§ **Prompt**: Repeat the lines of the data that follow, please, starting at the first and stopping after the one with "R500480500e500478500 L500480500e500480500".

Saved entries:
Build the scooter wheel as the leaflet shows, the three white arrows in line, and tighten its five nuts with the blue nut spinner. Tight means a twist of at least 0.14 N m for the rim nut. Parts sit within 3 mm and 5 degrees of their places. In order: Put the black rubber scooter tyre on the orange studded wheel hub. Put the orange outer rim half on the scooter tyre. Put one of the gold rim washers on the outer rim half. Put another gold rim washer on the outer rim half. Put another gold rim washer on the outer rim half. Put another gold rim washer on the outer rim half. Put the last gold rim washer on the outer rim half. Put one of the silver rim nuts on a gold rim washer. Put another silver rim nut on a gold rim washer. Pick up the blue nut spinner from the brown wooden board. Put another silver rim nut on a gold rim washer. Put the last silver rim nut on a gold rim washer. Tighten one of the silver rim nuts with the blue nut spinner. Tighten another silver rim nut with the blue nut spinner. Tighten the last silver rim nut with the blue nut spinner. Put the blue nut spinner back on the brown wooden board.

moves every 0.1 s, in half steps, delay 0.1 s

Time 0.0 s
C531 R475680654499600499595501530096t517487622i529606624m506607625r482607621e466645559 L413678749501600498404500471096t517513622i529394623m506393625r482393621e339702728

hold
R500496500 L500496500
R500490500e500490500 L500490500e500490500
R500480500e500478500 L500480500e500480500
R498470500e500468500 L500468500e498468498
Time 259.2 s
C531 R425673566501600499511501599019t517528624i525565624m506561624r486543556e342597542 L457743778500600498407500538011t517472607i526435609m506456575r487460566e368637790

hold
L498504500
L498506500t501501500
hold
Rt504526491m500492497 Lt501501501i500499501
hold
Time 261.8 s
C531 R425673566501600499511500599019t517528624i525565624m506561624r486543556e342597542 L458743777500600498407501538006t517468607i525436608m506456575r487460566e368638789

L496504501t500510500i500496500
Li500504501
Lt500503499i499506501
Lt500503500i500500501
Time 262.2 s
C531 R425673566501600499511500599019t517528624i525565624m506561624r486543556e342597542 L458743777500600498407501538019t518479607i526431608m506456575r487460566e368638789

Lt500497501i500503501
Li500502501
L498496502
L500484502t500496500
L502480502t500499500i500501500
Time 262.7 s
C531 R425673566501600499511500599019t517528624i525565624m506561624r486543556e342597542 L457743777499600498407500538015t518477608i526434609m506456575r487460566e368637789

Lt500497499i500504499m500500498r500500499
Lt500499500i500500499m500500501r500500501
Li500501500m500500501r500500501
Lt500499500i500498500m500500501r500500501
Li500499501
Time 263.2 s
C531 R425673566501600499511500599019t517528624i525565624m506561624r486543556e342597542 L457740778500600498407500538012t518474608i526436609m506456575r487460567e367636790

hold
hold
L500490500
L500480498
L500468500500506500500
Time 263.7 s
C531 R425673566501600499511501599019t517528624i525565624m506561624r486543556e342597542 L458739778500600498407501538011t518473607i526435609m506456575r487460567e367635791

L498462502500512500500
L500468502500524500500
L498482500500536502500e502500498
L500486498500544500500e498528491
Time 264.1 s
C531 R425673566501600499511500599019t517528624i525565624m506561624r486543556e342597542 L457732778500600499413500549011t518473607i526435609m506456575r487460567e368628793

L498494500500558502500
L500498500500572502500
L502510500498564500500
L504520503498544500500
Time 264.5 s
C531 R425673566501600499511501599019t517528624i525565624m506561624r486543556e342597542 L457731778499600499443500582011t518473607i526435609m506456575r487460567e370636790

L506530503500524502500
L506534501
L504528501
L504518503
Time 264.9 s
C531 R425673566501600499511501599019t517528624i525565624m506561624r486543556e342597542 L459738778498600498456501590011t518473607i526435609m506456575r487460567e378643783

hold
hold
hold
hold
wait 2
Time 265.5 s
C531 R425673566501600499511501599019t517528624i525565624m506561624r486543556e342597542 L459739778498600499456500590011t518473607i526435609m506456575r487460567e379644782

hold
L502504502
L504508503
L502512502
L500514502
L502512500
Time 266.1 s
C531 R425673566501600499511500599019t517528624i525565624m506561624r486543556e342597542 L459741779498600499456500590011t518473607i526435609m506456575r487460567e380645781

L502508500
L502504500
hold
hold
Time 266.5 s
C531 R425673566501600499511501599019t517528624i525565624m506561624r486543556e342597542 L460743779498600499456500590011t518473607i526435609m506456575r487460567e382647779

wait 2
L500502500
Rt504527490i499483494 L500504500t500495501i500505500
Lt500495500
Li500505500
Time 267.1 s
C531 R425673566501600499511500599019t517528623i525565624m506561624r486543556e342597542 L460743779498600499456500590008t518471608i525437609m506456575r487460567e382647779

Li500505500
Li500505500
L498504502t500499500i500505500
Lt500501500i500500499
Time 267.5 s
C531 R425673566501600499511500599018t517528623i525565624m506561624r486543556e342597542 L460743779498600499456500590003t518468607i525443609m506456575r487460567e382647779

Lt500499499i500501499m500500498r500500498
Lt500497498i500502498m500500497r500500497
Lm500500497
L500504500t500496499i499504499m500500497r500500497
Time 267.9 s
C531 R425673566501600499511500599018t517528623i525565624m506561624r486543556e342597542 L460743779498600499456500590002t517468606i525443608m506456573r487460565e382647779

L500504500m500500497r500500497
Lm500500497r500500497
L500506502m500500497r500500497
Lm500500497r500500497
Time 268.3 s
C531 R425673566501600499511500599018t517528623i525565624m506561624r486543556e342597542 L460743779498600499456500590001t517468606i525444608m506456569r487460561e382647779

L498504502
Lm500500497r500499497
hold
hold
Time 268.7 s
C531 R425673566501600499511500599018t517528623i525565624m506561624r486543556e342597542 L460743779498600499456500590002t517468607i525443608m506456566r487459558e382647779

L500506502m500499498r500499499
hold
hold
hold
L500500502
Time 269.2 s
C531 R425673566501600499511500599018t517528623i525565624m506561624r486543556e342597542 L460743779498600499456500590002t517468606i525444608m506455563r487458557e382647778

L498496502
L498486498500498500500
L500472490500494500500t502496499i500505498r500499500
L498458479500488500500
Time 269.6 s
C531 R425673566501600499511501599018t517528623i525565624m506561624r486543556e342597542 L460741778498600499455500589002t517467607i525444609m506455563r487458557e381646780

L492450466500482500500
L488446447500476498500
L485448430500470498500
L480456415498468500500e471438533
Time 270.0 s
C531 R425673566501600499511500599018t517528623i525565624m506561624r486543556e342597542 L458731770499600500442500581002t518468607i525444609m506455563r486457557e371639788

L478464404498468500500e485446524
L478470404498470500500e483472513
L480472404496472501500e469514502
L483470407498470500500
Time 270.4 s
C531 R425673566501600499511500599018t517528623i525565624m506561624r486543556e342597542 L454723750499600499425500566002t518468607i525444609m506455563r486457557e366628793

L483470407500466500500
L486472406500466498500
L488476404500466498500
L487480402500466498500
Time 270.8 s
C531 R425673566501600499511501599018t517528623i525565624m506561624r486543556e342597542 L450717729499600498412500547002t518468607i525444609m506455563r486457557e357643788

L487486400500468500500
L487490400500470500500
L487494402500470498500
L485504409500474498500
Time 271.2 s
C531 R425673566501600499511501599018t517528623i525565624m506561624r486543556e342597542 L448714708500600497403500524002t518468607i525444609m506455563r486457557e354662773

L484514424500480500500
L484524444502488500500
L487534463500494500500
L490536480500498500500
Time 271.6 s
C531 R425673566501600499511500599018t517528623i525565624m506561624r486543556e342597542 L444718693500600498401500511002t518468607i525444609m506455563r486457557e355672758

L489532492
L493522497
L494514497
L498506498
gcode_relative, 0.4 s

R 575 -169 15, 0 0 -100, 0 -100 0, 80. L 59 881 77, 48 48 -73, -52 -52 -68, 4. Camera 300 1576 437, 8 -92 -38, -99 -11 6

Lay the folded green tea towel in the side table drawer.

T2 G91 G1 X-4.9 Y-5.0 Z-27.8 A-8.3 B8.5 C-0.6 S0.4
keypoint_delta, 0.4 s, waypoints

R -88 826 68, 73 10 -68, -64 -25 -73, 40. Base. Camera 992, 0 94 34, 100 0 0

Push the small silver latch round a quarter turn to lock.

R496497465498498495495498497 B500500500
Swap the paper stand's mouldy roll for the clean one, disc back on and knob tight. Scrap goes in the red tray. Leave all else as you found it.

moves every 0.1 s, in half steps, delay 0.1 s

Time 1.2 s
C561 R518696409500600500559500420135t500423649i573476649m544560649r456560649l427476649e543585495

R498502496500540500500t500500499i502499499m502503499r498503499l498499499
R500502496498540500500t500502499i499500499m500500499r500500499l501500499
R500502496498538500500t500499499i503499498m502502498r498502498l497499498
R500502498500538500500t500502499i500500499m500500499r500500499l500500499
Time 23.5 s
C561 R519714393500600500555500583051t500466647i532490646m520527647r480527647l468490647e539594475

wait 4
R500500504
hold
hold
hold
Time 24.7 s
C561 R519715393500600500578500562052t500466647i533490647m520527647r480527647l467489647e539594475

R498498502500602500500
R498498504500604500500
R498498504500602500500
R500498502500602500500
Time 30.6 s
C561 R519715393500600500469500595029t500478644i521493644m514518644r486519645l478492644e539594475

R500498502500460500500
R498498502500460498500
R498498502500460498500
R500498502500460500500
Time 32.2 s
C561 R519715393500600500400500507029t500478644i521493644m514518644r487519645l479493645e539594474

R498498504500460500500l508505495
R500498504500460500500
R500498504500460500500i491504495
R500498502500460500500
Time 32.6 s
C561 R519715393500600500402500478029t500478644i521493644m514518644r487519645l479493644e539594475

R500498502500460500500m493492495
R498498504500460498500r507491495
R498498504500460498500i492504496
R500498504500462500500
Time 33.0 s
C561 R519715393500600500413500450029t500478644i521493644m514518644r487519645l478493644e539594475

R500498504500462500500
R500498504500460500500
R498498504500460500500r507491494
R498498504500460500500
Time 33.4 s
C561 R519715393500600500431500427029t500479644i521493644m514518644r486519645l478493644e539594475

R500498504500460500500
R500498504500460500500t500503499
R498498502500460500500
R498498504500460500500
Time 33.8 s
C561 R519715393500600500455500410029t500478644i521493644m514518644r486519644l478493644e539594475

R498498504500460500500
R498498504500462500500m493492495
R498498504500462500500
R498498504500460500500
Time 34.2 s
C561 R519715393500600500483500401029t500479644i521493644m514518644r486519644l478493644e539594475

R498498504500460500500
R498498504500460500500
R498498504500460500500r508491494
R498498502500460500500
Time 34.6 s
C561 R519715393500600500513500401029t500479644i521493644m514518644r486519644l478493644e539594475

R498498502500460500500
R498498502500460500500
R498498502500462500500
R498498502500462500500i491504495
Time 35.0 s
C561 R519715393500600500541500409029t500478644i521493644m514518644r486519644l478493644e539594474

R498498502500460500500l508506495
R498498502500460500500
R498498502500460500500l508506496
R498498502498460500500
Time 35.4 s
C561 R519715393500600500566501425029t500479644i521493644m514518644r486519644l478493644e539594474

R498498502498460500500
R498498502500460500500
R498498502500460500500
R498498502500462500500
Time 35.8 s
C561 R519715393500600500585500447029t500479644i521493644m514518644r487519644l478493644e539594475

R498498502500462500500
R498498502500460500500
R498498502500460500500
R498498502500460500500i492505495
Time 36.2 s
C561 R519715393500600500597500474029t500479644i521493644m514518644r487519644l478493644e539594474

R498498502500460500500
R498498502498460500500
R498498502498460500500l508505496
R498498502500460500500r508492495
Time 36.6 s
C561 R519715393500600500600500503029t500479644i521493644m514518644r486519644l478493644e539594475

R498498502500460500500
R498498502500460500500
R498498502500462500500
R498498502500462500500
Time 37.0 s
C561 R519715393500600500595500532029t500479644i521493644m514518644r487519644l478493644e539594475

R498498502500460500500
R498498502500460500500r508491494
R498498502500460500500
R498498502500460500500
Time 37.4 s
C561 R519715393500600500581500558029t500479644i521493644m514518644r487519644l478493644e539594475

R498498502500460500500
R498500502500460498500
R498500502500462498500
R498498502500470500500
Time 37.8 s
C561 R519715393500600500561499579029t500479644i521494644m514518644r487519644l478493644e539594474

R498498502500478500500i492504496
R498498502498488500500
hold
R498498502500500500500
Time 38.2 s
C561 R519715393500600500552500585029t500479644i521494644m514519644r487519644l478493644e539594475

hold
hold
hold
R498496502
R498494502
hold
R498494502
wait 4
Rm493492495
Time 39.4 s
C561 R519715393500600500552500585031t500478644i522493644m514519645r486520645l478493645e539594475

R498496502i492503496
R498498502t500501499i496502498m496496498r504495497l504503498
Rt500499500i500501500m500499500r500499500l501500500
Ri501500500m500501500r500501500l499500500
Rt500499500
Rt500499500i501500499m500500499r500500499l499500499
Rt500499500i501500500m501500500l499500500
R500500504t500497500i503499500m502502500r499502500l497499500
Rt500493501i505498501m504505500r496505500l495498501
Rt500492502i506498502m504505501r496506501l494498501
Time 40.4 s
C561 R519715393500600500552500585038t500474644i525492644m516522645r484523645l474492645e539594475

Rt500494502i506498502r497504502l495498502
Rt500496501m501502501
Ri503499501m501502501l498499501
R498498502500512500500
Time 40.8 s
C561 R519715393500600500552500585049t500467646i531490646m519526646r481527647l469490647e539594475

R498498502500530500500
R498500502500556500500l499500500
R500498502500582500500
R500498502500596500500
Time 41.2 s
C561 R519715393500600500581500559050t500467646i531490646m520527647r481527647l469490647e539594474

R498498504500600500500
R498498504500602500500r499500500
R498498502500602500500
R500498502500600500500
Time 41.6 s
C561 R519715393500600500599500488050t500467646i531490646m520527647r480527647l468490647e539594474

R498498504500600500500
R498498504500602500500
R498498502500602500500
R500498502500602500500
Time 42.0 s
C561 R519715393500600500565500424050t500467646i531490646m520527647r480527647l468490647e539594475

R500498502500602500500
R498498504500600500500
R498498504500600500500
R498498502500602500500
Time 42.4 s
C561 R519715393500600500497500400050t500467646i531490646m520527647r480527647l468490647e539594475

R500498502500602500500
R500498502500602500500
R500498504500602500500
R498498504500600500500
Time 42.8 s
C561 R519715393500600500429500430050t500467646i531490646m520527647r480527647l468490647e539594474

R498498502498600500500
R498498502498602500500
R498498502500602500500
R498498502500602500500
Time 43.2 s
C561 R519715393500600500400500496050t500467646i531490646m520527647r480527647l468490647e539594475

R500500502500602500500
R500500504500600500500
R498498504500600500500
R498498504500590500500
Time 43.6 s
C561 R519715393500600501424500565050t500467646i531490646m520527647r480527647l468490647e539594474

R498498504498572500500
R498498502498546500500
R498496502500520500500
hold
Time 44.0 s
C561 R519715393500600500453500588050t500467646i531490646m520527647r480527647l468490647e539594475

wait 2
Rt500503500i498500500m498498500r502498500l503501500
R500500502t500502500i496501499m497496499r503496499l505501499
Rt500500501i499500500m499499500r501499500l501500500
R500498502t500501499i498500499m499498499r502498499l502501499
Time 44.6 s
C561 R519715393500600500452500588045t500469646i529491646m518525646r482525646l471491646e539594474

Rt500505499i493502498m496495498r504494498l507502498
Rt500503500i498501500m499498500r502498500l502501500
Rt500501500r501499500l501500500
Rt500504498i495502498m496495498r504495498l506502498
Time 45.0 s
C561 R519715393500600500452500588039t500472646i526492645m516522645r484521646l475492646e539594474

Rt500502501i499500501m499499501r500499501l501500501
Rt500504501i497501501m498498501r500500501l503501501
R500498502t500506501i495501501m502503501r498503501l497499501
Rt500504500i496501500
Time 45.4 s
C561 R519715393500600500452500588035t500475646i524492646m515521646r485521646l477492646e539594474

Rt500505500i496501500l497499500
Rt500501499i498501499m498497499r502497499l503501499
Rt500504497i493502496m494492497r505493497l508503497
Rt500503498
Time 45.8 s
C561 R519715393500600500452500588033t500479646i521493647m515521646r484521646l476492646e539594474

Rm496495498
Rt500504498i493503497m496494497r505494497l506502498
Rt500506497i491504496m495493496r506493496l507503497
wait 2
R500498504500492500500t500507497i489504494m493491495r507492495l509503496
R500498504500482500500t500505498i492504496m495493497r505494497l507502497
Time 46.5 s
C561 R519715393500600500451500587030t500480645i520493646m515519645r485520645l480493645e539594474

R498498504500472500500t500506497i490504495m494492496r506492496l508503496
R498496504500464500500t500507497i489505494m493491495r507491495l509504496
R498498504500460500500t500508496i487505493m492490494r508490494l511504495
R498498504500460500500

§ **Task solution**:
Build the scooter wheel as the leaflet shows, the three white arrows in line, and tighten its five nuts with the blue nut spinner. Tight means a twist of at least 0.14 N m for the rim nut. Parts sit within 3 mm and 5 degrees of their places. In order: Put the black rubber scooter tyre on the orange studded wheel hub. Put the orange outer rim half on the scooter tyre. Put one of the gold rim washers on the outer rim half. Put another gold rim washer on the outer rim half. Put another gold rim washer on the outer rim half. Put another gold rim washer on the outer rim half. Put the last gold rim washer on the outer rim half. Put one of the silver rim nuts on a gold rim washer. Put another silver rim nut on a gold rim washer. Pick up the blue nut spinner from the brown wooden board. Put another silver rim nut on a gold rim washer. Put the last silver rim nut on a gold rim washer. Tighten one of the silver rim nuts with the blue nut spinner. Tighten another silver rim nut with the blue nut spinner. Tighten the last silver rim nut with the blue nut spinner. Put the blue nut spinner back on the brown wooden board.

moves every 0.1 s, in half steps, delay 0.1 s

Time 0.0 s
C531 R475680654499600499595501530096t517487622i529606624m506607625r482607621e466645559 L413678749501600498404500471096t517513622i529394623m506393625r482393621e339702728

hold
R500496500 L500496500
R500490500e500490500 L500490500e500490500
R500480500e500478500 L500480500e500480500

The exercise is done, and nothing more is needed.